# need help in assignment

Hi!Am learning C++. But have an assignment on recursion that I cannot understand. Supposed to be a short program but don't know where to start. Can someone help? Problem is as follows:

64 disks from one peg are being moved to a second peg, one peg at a time. The disks are arranged from top to bottom in increasing diameter(no two disks are the same diameter) Constraints are that one disk is moved at a time and a larger disk can never be placed on top of a smaller disk. There is a third peg for temporary storage.

We can think in terms of 3 disks and then n disks. The solution for 3 disks is the following:

move a disk from peg 1 to peg 2

move a disk from peg 1 to peg 3

move a disk from peg 2 to peg 3

move a disk from peg 1 to peg 2

move a disk from peg 3 to peg 1

move a disk from peg 3 to peg 2

move a disk from peg 1 to peg 2

Now all three disks are on peg 2 in decreasing diameter upward

Next think about the problem recursively and for moving n disks from peg 1 to peg 2(peg 3 is temporary storage:

if n is equal to 1

move a disk from peg 1 to peg 2

else

move(n-1)disks from peg 1 to peg 3(peg 2 is temp storage)

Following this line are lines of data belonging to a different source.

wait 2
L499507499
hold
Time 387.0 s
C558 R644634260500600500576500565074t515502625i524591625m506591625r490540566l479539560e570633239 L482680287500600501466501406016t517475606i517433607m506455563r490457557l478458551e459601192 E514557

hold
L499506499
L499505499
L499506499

move a disk from peg 1 to peg 2

move(n-1)disks from peg 3 to peg 2(peg 1 is temp storage)

There is a check to see if there is no more recursion and, if the check fails, two recursive function calls.

Any help would be appreciated.

• I love this puzzle.

The classic problem is as you stated: Given n discs of decreasing radius on one of three pegs, transfer the tower to another peg one disc at a time with no larger disc placed atop a smaller one.

Think about it this way, for a moment:

If you wanted to transfer from peg 1 to peg 3 a tower of n discs, it'd be really easy if you had a way to transfer a tower of n-1 discs. Let's say you had a magic function (call it magic1) that transfered n-1 discs _for_ you. You could use magic1 to transfer n-1 discs from peg 1 to peg 2, and then transfer the last (nth) disc to peg 3, and then again use magic1 to transfer n-1 discs from peg 2 to peg 3. Since you only transferred the last disc by hand, and it's the largest, you didn't break the rules of the tower.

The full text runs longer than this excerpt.